Examples include, for instance, the use of photographs from Flickr for assessing the accuracy of Corine land cover [9] or the use of Twitter for determining whether earthquakes were felt [8]. We refer to the righthand side of Figure 1 as “crowdsourced geographic information” as this term covers both active and passive contributions while explicitly retaining the spatial dimension of the information. It also encompasses much of the diverse terminology into a single umbrella term.

2.2. Temporal Analysis of the Literature

The abstracts of 25,338 scientific papers, published between 1990 and 2015, which contained any of the terms listed in Table 1 in their title, keywords or abstract were downloaded from Scopus. The data were cleaned to remove English stopwords (conjunctions, pronouns etc.), numbers, punctuation, whitespaces and any words less than three characters long. The words were then stemmed, which is the process of establishing common etymological roots. For example, propose and proposal have the same stem of propos. The cleaned and stemmed abstracts were then organized into a corpus of 24 documents based on the year of publication. Figure 2 summarizes the frequency of their use, updating an initial analysis of such trends in Reference [48]. As expected, terms that describe more general crowdsourcing activities are more frequently used in contrast to GI specific ones but a number of specific temporal trends are evident: the steady rise of User-generated Content and Citizen Science, the long term, steady increase of Swarm Intelligence, the rise and perhaps fall of Mashups and the recent and intense rise of Crowdsourcing.
Here, the analysis of temporal trends in the use of key terms is extended with a focus on their relative search volumes with Google Trends.

2.3. Google Trends Analysis

The Google Trends website [49] allows for the examination of relative search volumes of terms over time. This analysis serves to illustrate trends in popularity of terms that are more mainstream than academic and is an indicator of movements from the academic literature to more layman outlets, e.g., through media and into popular science. Figure 3 shows the trends for the terms crowdsourcing and citizen science together. Both terms were first searched with sufficient volume using Google’s search engine during 2006, and both show an increase in search volume over time to reflect an increasing interest in these subjects. Crowdsourcing, compared to citizen science, has much larger search volumes, but this is unsurprising given the commercial interest in crowdsourcing as a business model. The large peak in the term crowdsourcing coincides with large-scale efforts by citizens to search for the missing Malaysian Airplane (flight MH370); over two million people helped search for the missing aircraft by analyzing satellite images [50]. The rest of the search terms from Table 1 were then put into the Google Trends application. Some search terms do not register a trend with sufficient search volume to generate a graph, including neogeography or terms that are generally more restricted to the academic literature.

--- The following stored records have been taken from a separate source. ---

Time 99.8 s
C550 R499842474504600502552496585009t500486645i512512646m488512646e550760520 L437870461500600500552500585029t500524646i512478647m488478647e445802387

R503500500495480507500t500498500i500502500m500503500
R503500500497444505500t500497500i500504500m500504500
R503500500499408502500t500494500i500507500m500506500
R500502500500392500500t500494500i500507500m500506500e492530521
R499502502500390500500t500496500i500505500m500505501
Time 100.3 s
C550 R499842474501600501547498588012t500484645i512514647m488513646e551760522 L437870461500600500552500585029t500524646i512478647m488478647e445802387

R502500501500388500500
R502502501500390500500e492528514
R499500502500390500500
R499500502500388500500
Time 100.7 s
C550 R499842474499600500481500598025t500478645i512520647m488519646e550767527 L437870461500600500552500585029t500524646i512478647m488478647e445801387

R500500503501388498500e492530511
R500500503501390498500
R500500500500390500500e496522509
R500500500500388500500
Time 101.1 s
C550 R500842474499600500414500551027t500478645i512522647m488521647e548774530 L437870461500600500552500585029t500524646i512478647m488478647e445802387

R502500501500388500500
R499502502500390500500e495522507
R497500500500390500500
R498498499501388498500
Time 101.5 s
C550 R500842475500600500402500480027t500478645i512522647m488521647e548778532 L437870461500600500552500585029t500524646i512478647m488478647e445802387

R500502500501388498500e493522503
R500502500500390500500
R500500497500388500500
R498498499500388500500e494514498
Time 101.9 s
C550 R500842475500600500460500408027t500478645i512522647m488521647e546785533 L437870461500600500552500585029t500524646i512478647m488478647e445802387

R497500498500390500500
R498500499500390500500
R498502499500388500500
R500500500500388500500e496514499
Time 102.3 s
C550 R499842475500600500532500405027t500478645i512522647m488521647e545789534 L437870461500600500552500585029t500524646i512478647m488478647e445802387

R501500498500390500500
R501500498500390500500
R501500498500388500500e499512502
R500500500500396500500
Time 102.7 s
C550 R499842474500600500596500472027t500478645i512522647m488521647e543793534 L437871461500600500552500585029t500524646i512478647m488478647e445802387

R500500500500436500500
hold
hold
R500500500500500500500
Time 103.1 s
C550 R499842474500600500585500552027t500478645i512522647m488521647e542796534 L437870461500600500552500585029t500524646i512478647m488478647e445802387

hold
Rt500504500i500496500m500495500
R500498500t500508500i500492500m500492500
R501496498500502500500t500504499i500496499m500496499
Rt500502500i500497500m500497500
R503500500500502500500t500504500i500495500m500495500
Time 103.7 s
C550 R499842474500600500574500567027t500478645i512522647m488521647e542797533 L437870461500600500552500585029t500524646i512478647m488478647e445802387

The term mashup(s) shows considerable search volume but is not displayed here, since mashup is a generic term for integrating data from different sources and can apply to non-geographic applications such as those connected with music or video and, therefore, goes beyond the realm of just spatial mashups that are relevant to this article.
Terms such as GeoWeb and web mapping pre-date 2005, which is around the time when Google Trends started. The web volume for the term GeoWeb was much higher than crowdsourcing, until the last few years when the search volumes are similar (Figure 4). Web mapping shows a steady decline over time and since 2010 is searched much less frequently than the other two terms.
The terms VGI, collaborative mapping and participatory sensing show very small search volumes with minor peaks of activity. These peaks might be linked to times of year when students have searched for references to complete course work or the occurrence of conferences and workshops at specific times of the year. However, when compared with terms such as citizen science, the search volumes of these terms are an order of magnitude lower (Figure 5). This is similar to what was found in the semantic analysis, with low frequencies registered for VGI, collaborative mapping and participatory sensing.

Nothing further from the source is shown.